Purple light in the canyons
That’s where I long to be
With my three good companions
Just my rifle, pony and me

Gonna hang (gonna hang) my sombrero (my sombrero)
On the limb (on the limb) of a tree (of a tree)
Comin’ home (comin’ home) sweetheart darlin’ (sweetheart darlin’)
Just my rifle, pony and me
Just my rifle, my pony and me

(Whippoorwill in the willow
Sings a sweet melody
Riding to Amarillo)
Just my rifle, pony and me
No more cows (no more cows) to be ropened (to be ropened)
No more strays will I see
Round the bend (round the bend) she’ll be waitin’ (she’ll be waitin’)
For my rifle, pony and me
For my rifle, my pony and me

And what is it with cowboys drivin’ and ridin’ to Amarillo?

My first question led me to learn that (click here for music) “Amarillo by Morning,” as recorded by George Strait in 1982, was written by Terry Stafford and Paul Fraser, and first recorded by Stafford in 1973.  

Meanwhile, this photo of Cowboy 1 might have worked better for my morning reverie today. I posted it with some morning thoughts five years ago, (click here) “Coffee with Cowboy and O’Keeffe.”

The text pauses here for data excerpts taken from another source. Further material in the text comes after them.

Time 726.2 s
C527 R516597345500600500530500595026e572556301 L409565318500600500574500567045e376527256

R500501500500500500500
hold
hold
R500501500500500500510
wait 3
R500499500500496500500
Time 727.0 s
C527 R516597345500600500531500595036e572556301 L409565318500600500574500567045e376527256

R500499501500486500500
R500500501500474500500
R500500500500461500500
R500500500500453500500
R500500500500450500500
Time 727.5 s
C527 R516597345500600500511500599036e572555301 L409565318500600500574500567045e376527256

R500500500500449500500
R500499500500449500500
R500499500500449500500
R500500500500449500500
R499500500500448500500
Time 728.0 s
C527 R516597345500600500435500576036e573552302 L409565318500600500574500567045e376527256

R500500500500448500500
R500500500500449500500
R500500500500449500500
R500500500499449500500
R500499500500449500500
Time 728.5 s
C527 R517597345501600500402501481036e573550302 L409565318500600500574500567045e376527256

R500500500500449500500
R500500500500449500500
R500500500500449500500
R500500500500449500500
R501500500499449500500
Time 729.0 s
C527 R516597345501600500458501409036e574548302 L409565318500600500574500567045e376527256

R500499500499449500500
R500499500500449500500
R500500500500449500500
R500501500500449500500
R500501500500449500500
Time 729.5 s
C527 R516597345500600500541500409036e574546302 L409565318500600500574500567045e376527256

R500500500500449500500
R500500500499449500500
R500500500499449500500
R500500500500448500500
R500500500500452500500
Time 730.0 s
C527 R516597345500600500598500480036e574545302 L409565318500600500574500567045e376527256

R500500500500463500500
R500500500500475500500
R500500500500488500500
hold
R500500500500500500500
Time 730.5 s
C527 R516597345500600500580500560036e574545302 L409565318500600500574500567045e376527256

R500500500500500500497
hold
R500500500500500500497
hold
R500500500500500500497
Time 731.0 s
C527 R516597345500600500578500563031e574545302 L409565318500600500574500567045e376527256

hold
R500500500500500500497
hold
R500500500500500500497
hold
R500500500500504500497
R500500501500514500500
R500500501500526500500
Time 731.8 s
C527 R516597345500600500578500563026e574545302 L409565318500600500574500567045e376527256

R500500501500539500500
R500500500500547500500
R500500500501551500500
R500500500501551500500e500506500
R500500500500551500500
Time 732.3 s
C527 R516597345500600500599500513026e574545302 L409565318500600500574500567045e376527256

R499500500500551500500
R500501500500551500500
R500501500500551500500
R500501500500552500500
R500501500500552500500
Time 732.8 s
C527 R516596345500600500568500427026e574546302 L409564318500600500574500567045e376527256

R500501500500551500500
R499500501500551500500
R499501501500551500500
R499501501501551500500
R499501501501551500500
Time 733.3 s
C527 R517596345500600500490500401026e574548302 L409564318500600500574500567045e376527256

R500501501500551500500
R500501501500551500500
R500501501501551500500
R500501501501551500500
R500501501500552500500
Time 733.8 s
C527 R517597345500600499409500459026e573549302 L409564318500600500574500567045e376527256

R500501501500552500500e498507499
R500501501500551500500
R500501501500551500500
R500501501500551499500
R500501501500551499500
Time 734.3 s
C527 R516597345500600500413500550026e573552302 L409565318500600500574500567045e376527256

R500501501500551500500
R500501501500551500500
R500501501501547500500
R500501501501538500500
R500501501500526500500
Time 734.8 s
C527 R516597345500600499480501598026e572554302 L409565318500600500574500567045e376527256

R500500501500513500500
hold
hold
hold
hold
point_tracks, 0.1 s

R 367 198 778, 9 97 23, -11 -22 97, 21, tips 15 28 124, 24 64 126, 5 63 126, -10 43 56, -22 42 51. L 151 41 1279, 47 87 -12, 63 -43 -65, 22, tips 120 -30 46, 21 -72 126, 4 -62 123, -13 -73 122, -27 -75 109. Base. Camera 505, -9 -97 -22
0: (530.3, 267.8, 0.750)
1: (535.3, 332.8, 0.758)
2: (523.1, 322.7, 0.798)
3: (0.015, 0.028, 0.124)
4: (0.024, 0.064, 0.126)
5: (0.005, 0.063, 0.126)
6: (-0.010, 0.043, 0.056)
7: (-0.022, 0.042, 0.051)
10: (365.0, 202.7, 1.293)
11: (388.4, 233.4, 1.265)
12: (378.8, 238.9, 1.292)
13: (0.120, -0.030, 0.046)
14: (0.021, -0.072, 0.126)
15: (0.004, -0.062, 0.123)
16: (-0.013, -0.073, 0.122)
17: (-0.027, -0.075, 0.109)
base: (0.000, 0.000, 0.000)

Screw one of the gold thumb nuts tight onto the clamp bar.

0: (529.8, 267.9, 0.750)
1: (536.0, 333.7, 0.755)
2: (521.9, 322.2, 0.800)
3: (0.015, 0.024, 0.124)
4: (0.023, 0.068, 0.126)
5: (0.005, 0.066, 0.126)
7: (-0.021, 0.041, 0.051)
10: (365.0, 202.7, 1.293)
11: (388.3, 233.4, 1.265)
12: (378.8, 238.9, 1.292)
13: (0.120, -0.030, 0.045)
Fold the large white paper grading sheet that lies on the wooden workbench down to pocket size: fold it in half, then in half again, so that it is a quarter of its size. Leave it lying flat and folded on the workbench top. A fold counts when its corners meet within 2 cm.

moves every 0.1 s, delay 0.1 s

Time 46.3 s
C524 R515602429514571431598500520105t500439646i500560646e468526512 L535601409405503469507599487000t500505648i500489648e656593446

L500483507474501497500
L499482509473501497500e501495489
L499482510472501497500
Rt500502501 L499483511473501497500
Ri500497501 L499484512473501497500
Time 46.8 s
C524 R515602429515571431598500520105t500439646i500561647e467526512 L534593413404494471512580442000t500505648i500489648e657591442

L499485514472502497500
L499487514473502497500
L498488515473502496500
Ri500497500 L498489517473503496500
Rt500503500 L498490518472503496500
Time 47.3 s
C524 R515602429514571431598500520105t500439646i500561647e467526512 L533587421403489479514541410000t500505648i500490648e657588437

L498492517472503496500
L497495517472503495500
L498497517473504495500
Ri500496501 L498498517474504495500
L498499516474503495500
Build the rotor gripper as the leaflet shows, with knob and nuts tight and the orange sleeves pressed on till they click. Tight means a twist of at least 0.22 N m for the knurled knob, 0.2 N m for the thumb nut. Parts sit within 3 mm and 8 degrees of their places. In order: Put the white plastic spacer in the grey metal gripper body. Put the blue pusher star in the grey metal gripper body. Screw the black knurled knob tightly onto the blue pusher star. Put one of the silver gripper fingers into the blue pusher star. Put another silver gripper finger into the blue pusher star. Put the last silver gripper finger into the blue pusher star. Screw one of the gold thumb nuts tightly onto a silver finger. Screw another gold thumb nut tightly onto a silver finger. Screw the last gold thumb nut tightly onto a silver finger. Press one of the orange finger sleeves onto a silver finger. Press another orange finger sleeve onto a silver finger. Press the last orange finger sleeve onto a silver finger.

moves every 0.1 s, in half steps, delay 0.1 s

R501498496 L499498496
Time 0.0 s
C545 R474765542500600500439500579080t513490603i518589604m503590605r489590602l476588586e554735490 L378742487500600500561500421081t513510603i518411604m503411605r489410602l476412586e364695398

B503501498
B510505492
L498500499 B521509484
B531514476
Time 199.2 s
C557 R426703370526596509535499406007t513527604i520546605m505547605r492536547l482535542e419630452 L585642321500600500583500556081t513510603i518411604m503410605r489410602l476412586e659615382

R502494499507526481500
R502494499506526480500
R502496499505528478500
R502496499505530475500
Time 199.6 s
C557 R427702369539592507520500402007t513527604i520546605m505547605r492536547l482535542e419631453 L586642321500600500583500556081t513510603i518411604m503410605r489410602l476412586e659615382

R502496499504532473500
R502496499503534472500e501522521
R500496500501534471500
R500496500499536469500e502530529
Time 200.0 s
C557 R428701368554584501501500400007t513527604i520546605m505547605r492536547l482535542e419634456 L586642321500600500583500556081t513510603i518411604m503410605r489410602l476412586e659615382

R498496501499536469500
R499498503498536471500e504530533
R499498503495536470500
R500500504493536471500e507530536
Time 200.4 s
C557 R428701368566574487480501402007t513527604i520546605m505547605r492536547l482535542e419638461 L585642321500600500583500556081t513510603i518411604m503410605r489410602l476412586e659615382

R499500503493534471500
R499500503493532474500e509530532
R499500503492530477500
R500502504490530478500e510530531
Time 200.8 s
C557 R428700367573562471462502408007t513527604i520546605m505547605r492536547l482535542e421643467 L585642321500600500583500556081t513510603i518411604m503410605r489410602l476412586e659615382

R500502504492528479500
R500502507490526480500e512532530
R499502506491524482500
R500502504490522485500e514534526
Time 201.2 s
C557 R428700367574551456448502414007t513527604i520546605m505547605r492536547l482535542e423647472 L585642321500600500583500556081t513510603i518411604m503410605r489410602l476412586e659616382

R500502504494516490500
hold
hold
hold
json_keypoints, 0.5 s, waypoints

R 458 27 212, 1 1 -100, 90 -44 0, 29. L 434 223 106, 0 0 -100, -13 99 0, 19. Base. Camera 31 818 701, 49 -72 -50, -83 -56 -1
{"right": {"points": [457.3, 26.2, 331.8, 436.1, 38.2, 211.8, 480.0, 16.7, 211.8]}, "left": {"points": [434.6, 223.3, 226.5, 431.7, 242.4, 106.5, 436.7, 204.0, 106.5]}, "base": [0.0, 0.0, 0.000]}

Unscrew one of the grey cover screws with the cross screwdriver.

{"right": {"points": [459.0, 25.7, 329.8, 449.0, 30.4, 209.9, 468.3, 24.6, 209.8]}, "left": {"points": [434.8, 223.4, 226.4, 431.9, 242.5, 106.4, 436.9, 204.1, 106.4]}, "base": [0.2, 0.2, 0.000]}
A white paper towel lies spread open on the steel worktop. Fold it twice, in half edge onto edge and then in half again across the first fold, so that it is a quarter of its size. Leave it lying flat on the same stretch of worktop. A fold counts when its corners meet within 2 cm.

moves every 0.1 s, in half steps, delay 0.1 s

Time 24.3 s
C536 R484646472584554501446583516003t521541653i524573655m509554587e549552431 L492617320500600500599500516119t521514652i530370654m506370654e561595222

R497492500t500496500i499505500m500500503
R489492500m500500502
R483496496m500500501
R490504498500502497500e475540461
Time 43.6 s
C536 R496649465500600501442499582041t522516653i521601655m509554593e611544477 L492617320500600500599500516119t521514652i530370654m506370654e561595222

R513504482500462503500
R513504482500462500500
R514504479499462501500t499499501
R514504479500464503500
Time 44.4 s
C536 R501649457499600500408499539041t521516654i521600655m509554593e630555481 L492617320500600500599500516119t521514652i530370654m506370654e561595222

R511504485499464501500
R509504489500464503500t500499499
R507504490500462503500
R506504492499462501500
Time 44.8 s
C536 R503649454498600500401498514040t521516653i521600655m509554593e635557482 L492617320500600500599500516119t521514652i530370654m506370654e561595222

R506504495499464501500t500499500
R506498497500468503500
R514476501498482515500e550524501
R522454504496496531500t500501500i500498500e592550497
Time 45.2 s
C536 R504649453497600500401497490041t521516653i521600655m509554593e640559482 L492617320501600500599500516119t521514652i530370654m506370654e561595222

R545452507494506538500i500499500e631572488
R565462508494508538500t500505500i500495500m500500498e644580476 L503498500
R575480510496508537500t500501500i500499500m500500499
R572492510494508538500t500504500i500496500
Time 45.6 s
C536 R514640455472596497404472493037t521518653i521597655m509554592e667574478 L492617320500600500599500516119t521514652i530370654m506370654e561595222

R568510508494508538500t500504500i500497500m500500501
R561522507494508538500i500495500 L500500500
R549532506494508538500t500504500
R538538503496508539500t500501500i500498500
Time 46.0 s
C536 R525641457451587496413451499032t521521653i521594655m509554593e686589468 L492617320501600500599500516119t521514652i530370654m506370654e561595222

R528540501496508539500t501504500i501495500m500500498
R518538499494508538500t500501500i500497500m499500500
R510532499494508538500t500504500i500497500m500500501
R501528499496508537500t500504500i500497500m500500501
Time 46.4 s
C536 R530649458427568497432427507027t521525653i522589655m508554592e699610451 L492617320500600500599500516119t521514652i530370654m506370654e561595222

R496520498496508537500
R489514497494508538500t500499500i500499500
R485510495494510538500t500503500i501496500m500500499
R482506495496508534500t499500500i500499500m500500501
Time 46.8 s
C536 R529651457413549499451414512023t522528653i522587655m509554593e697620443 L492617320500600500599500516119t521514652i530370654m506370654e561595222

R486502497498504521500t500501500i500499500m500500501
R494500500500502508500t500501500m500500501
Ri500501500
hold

It was kind of a cloudy morning but we’re working it out.


Great to meet Roger Bergmann for breakfast at The Range in Bernalillo today, 50-some years after our Inyo Ecology Center days In California, where we learned the food was better in fire camps and spike camps than our mess hall 10 miles north of Bishop. I didn’t have any trouble recognizing the cheerful, Montana-raised Crew 1 leader, who was on his way to the rodeo in Santa Fe.

Looking at this photo, I also remembered that we were forbidden by our employers, the California Division of Forestry, from wearing beards, long hair and, I think, even mustaches back in 1971-73. We were told they were “fire hazards.”

Maybe yes, maybe no.

And cheers to old friends Chet Baker and Robert Elliott, who Roger said he sees semi-regularly in Bishop, Bob Heberle and Matt Stothart, who remembers that Roger was the first person he met upon arriving at our 80-man Ecology Center barracks in the early 1970s.

I left some books behind on move overseas in the late 1960s, including my treasured 1964 copy of Starr’s Guide to the John Muir Trail. The Sierra Club publication got a little mildewed over time but two thoughtful friends in Mill Valley, Ca., found it and returned it to me in 2015, with this 1966-1967 Fillmore Auditorium flier gracefully covering the damage. I had to regain some of my psychedelic perspective to read the handbill for the December 30 and 31st performances of the Jefferson Airplane, Grateful Dead and Quicksilver Messenger Service.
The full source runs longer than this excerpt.